Cina mengklaim kedaulatan atas hampir seluruh Laut China Selatan, yang juga diklaim sebagian oleh Taiwan, Brunei, Vietnam, Malaysia, dan Filipina. Perairan diyakini berada di atas cadangan minyak dan gas yang sangat besar.
Kepulauan Spratly, yang dikenal sebagai Kepulauan Nansha di China, terletak di jantung sengketa teritorial Laut China Selatan.
“Tindakan militer AS secara serius melanggar kedaulatan dan keamanan China,” tambah Tian, dan menekankan bahwa AS adalah “pembuat risiko keamanan” di wilayah tersebut.
Dia juga mengatakan bahwa berlayar dengan USS Chancellorsville telah menjadi “bukti lain dari hegemoninya dalam navigasi dan militerisasi Laut Cina Selatan.”
Sebagai tanggapan, Angkatan Laut AS mengklaim bahwa pernyataan China itu “salah”, menyebutnya sebagai “yang terbaru dari rangkaian panjang tindakan RRT yang salah terhadap penggambaran operasi maritim AS yang sah.”

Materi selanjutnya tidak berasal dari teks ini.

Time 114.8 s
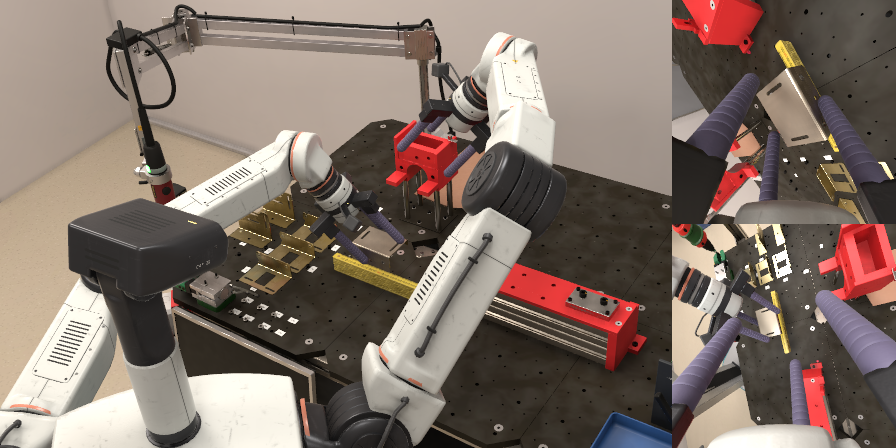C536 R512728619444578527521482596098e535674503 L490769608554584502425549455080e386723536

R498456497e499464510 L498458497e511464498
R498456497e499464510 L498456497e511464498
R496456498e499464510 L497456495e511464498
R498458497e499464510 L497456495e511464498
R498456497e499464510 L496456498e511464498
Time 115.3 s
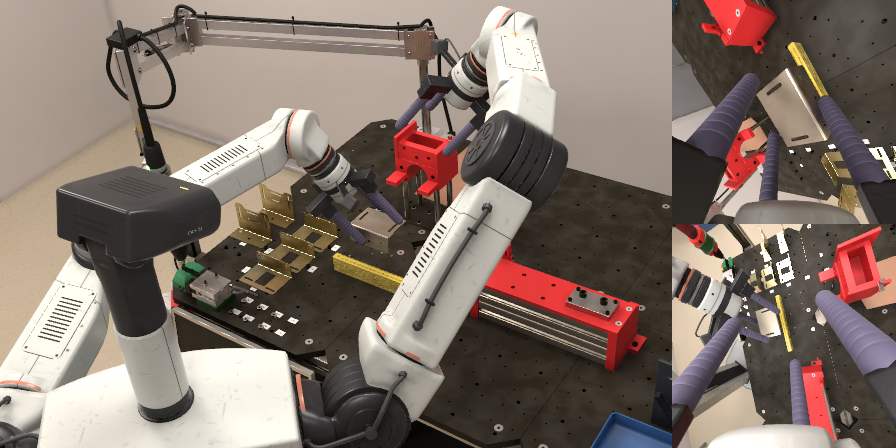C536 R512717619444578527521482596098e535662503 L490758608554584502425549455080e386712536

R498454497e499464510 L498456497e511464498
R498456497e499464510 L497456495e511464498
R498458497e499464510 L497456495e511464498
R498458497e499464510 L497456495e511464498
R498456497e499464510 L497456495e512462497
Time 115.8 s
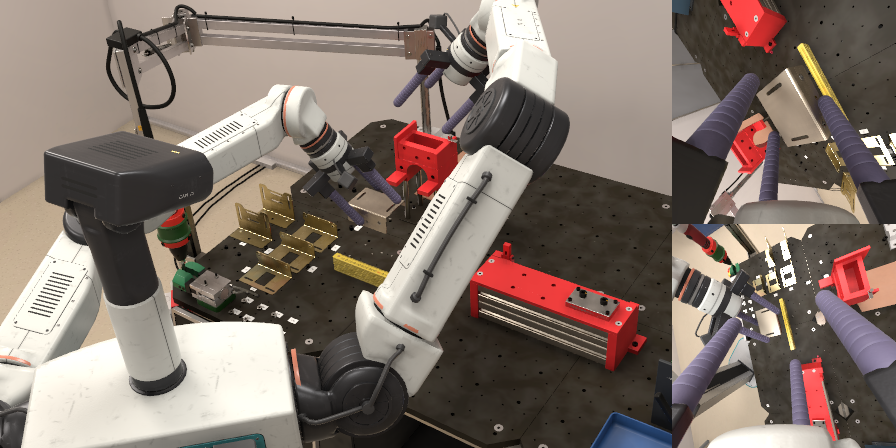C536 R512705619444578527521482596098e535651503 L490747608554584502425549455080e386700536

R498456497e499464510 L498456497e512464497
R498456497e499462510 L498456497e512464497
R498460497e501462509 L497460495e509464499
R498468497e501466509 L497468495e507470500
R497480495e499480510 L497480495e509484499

Amerika Serikat secara rutin mengirimkan kapal perang dan pesawat tempurnya ke Laut China Selatan untuk menegaskan apa yang disebutnya hak kebebasan navigasi.

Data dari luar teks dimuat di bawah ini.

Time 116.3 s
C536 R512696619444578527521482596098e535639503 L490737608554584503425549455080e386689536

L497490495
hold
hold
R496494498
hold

China selalu memperingatkan AS terhadap aktivitas militer di laut. Beijing mengatakan potensi pertemuan militer yang dekat antara angkatan udara dan angkatan laut kedua negara di kawasan itu dapat memicu konflik yang lebih besar.

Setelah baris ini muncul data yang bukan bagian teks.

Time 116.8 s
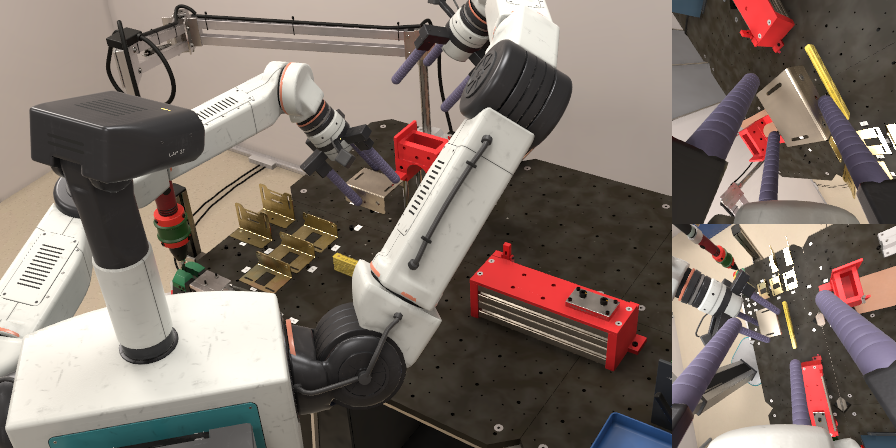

Angkatan laut AS juga melakukan manuver semacam itu di Selat Taiwan, yang menganggap pelayaran itu sebagai tanda dukungan untuk wilayah pulau China Taipei yang diperintah sendiri, wilayah kedaulatan China.
Kembali pada 28 Agustus, USS Chancellorsville berlayar melalui Selat Taiwan, memicu kemarahan China.